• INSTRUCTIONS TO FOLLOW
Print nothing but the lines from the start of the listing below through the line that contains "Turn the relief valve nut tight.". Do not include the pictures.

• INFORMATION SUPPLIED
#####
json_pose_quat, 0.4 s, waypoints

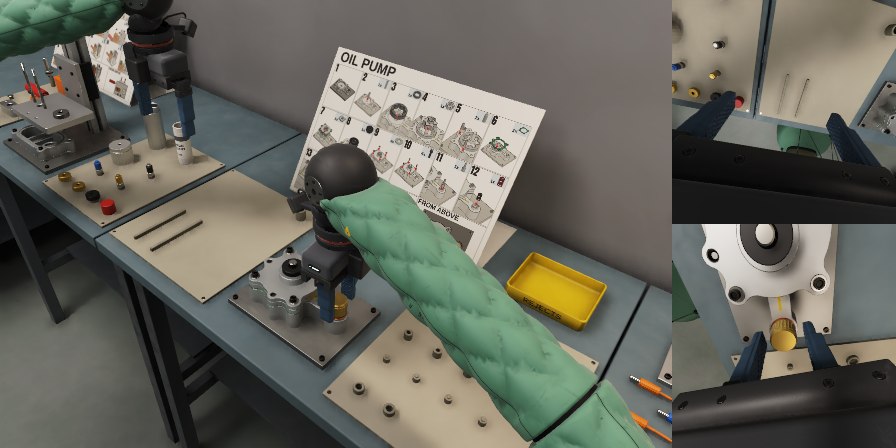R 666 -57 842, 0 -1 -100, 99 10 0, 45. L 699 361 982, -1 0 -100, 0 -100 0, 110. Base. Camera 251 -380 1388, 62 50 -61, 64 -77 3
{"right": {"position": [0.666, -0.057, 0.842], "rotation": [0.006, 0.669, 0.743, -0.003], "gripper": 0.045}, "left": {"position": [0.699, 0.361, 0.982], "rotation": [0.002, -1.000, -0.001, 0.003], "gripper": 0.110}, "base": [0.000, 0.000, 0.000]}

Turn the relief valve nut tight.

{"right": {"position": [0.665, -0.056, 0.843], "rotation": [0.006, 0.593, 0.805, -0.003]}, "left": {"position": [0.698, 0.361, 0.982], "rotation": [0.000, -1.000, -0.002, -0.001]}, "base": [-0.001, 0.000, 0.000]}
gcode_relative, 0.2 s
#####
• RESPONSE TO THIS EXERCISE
json_pose_quat, 0.4 s, waypoints

R 666 -57 842, 0 -1 -100, 99 10 0, 45. L 699 361 982, -1 0 -100, 0 -100 0, 110. Base. Camera 251 -380 1388, 62 50 -61, 64 -77 3
{"right": {"position": [0.666, -0.057, 0.842], "rotation": [0.006, 0.669, 0.743, -0.003], "gripper": 0.045}, "left": {"position": [0.699, 0.361, 0.982], "rotation": [0.002, -1.000, -0.001, 0.003], "gripper": 0.110}, "base": [0.000, 0.000, 0.000]}

Turn the relief valve nut tight.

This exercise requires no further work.